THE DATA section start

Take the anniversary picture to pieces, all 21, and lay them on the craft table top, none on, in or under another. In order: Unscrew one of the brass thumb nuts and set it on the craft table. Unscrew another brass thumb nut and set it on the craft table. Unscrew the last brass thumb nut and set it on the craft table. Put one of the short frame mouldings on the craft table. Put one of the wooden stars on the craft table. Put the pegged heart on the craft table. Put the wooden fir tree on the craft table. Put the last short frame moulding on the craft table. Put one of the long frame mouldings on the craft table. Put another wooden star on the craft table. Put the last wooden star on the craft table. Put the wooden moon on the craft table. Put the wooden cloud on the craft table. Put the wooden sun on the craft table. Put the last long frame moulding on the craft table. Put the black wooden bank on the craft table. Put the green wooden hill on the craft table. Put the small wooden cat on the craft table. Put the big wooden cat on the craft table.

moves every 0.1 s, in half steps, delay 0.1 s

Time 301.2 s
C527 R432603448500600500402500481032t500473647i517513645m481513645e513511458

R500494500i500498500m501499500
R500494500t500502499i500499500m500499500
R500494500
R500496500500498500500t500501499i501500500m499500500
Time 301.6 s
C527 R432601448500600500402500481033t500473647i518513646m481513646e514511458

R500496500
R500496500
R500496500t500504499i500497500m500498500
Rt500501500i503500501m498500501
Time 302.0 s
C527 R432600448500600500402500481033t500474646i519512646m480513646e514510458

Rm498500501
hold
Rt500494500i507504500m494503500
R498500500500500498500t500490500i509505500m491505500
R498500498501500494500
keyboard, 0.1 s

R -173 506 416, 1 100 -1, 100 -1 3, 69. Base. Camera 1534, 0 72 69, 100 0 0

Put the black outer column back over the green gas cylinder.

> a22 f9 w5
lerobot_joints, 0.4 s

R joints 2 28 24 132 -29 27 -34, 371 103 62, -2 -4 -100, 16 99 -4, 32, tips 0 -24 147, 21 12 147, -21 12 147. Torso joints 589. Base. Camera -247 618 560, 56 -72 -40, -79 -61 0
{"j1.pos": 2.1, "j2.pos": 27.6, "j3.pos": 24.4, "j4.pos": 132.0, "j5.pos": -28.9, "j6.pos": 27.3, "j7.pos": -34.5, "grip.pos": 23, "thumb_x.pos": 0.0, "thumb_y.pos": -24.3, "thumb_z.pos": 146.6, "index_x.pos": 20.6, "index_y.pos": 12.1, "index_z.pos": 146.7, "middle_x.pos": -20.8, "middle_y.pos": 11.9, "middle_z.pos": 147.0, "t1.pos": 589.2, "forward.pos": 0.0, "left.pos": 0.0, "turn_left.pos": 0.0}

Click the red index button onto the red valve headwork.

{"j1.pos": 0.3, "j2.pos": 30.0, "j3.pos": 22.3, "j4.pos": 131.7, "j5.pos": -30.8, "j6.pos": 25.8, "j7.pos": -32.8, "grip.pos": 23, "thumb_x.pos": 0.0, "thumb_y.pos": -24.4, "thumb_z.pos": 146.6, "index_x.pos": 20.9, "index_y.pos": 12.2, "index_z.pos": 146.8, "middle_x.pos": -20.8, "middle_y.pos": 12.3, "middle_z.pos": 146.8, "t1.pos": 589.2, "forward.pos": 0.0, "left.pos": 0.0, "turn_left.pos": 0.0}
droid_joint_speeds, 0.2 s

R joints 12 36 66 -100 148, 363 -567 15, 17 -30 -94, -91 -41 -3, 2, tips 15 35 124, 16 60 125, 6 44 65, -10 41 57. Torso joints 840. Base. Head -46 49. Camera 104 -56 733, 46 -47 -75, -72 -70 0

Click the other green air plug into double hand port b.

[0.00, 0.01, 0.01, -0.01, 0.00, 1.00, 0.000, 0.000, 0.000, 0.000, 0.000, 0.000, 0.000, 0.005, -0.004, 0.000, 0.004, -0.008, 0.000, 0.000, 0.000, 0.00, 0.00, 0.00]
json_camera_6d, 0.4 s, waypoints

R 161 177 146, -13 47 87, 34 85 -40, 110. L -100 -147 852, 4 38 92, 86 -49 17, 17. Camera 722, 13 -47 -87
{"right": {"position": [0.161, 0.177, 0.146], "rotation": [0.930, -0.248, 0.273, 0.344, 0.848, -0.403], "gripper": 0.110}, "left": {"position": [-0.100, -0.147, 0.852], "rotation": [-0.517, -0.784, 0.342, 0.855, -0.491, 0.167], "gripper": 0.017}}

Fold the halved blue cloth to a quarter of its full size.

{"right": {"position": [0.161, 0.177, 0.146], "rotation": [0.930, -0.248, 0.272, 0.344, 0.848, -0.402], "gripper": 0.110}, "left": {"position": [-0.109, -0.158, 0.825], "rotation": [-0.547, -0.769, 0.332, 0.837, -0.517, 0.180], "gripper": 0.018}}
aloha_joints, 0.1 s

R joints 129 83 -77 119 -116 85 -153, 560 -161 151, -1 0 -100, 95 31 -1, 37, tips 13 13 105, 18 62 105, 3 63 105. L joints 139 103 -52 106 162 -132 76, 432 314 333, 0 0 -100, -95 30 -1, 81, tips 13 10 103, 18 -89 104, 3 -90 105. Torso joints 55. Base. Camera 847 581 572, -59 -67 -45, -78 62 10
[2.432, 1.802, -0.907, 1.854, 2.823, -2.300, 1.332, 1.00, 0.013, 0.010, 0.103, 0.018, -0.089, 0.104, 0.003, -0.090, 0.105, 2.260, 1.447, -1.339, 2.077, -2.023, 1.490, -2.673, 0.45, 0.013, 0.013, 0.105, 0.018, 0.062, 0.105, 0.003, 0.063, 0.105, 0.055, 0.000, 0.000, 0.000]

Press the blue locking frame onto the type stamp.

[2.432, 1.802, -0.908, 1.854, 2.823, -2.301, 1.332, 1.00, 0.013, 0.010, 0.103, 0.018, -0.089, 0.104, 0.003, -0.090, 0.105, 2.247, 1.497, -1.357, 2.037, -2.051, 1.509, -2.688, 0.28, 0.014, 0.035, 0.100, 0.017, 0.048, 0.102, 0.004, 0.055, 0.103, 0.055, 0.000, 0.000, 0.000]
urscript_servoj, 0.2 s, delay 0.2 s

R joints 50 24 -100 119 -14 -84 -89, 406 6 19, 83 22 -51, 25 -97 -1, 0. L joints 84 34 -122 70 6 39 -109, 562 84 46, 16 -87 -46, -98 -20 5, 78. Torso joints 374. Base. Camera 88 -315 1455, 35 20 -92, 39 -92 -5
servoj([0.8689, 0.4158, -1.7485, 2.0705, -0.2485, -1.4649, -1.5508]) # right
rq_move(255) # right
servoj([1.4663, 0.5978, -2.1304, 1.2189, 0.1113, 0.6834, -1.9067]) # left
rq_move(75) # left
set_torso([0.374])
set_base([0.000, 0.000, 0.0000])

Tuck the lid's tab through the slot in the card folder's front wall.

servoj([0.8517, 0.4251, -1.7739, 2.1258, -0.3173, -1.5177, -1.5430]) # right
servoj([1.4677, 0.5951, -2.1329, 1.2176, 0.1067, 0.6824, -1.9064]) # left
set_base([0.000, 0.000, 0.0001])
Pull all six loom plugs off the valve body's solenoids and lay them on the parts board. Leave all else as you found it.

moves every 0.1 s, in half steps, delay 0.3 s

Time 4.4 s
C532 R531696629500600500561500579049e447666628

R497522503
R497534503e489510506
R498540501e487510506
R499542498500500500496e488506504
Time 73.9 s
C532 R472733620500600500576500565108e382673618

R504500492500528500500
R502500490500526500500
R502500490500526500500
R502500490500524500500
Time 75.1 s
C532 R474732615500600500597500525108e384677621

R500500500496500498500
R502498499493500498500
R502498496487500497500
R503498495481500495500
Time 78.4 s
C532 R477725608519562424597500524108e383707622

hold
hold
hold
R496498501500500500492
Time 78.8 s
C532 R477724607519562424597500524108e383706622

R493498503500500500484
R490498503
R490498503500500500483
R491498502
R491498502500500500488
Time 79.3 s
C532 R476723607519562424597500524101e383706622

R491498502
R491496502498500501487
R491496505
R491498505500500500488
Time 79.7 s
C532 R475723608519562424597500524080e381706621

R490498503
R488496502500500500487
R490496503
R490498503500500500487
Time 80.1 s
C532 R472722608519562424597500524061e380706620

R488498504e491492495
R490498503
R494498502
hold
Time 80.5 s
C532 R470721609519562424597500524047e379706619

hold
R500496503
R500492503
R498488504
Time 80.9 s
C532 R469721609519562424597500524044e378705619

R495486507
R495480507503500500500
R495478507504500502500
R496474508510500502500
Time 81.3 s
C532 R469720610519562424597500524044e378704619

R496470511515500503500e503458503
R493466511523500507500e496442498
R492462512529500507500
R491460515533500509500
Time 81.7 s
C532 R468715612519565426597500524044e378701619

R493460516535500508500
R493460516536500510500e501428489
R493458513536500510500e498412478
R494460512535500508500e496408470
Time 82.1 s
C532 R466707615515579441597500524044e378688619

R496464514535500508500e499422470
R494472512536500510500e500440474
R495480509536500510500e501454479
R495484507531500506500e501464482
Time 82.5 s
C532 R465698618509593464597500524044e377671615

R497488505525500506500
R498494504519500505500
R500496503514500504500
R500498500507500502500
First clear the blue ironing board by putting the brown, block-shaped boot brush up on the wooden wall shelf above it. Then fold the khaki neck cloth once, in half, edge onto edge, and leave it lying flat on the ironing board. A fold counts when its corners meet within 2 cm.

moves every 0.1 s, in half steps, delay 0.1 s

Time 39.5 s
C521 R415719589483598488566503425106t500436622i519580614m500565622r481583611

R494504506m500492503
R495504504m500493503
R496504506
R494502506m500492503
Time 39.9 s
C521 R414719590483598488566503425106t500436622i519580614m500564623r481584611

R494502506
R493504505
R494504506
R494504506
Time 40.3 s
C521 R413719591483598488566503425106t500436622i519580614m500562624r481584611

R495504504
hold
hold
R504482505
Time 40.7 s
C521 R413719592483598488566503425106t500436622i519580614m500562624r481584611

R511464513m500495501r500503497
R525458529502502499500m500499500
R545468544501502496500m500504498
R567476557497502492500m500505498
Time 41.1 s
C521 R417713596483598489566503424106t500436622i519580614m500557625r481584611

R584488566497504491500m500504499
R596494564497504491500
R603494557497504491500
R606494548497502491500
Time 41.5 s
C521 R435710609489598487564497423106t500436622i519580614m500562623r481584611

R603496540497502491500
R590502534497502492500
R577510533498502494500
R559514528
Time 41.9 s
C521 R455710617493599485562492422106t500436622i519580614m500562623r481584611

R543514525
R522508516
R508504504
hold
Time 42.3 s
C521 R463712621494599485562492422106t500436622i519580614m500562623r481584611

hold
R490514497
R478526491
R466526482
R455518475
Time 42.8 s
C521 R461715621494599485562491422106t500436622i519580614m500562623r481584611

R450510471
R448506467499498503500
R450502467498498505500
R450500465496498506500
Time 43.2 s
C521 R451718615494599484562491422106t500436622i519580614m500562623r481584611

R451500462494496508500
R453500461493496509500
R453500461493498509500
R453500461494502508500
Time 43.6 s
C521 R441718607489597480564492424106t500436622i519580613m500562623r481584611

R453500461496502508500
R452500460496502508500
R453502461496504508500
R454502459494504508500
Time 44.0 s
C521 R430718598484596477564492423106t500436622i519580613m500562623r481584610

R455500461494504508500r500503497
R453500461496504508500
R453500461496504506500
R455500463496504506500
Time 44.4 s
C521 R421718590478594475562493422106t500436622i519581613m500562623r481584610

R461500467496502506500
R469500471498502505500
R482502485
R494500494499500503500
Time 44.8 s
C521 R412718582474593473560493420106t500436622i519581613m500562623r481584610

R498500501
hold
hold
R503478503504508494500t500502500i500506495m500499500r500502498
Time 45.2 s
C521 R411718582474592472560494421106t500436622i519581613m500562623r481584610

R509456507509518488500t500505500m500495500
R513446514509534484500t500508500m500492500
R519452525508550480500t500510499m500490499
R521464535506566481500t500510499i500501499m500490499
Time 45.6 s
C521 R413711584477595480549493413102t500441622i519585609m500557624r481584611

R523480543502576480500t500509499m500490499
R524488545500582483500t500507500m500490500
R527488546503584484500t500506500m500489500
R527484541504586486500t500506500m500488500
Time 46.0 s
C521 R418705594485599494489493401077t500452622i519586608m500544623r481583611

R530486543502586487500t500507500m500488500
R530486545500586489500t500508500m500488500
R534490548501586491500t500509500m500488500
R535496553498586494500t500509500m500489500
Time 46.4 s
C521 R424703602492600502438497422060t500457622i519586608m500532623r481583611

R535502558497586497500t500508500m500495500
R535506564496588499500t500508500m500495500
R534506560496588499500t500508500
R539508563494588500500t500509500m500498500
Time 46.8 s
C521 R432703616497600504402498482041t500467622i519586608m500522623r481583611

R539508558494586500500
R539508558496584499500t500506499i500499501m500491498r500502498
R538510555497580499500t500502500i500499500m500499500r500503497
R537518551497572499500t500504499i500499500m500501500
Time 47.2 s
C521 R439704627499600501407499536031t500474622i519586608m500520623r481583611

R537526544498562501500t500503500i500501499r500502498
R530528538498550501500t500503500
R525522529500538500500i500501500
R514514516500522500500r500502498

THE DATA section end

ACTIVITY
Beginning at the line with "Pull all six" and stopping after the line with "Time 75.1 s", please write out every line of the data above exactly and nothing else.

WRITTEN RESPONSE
Pull all six loom plugs off the valve body's solenoids and lay them on the parts board. Leave all else as you found it.

moves every 0.1 s, in half steps, delay 0.3 s

Time 4.4 s
C532 R531696629500600500561500579049e447666628

R497522503
R497534503e489510506
R498540501e487510506
R499542498500500500496e488506504
Time 73.9 s
C532 R472733620500600500576500565108e382673618

R504500492500528500500
R502500490500526500500
R502500490500526500500
R502500490500524500500
Time 75.1 s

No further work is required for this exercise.